Pavelko waited three months without noticing any improvement. About a month ago, she decided to clean the dishes and washed them all, by herself and without resting, for the first time in six years. A week later, she made her bed faster, did more laundry and started climbing stairs at will.
By many accounts, Geng's stem cell treatment is one of the biggest medical breakthroughs of the decade. Expanding on the work with better cells from frozen and cloned embryos, Geng and other researchers eventually could unlock cures for everything from heart disease to hair loss. But it's just as likely that this cutting-edge research will be shut down and shipped off.
A growing cadre of activists in Texas is convinced that scientists shouldn't save lives by killing what they believe are babies, and they're aiming this month to back up their beliefs with law.
Doctors at the M.D. Anderson Cancer Center use the cells to treat leukemia. Baylor College of Medicine professor Peggy Goodell studies stem cells with an eye toward someday manufacturing human blood. And colleague Thomas Zwaka hopes his research eventually will allow scientists to use the cells in place of animals and human subjects in the study of diseases and drugs.
Even so, support for embryonic stem cell research across most of the country is extremely conditional.

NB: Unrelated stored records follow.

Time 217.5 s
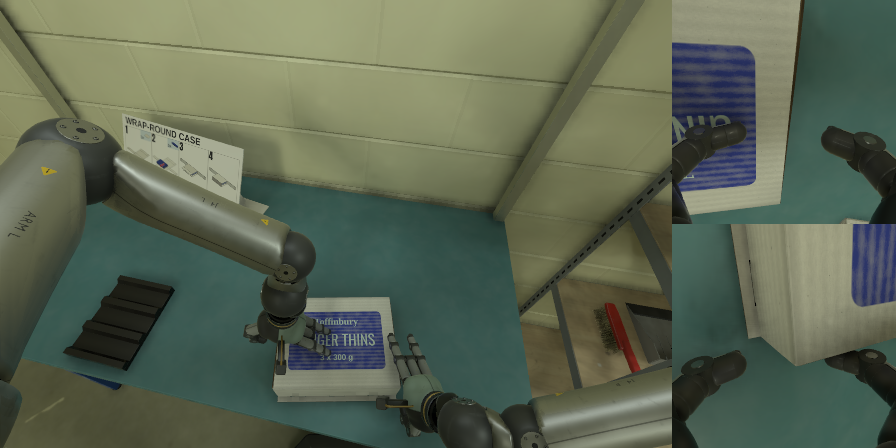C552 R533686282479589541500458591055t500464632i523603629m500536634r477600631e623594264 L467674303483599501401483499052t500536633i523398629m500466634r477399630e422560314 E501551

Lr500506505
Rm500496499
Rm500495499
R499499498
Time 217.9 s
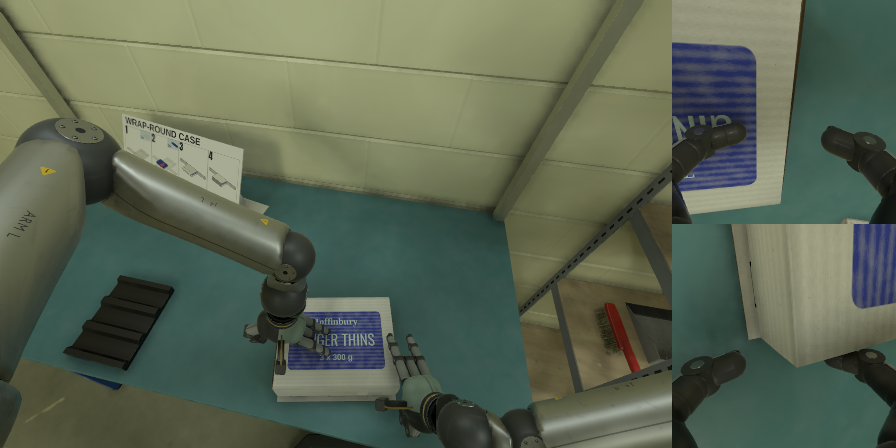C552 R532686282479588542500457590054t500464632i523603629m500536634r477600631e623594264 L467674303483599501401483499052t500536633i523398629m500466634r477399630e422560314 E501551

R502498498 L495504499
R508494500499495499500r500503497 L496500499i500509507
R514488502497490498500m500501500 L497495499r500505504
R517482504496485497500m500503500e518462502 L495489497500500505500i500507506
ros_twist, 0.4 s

Citing moral concerns, President George W. Bush four years ago approved federal funding for the work on the condition that it be limited to cells already extracted. The move left fewer than two dozen highly imperfect cell lines available for federally funded research.
But the restrictions haven't yet done much to slow down researchers such as Geng, director of the Center for Cardiovascular Biology and Atherosclerosis Research in Houston, who has studied the effects of stem cells in heart tissue using pigs.
After receiving Geng's stem cell treatments, some patients have responded more dramatically than Pavelko: They've gone jogging on the beach and have had sex for the first time in years. No wonder scientists during a recent visit to Geng's lab were overheard referring to him as "the Master of the Universe."
Scientists close to Geng aren't the only ones thinking big. Stem cells are widely valued for their unique ability to create and repair tissue. Adult human stem cells, discovered in bone marrow roughly 30 years ago, sometimes don't serve this function as well as the more recently discovered embryonic stem cells, which scientists are now harnessing in hopes of rebuilding ailing human bodies.
William Brinkley, dean of the Graduate School of Biomedical Sciences at Baylor College of Medicine, takes the promise of stem cells seriously. "We are going to be able to potentially replace most of the organs and tissues of the body," he says. "It is going to be, potentially, one of the greatest medical breakthroughs in the history of the universe."
As the field matures, Houston's Med Center could be especially well-positioned to attract more top scientists. Its 13 hospitals and 11 educational institutions form the largest medical center in the world.
"We will be able to attract not only attractive companies but brilliant minds," says Representative Senfronia Thompson, a Democrat from north Houston. "And we will be able to help find critical cures."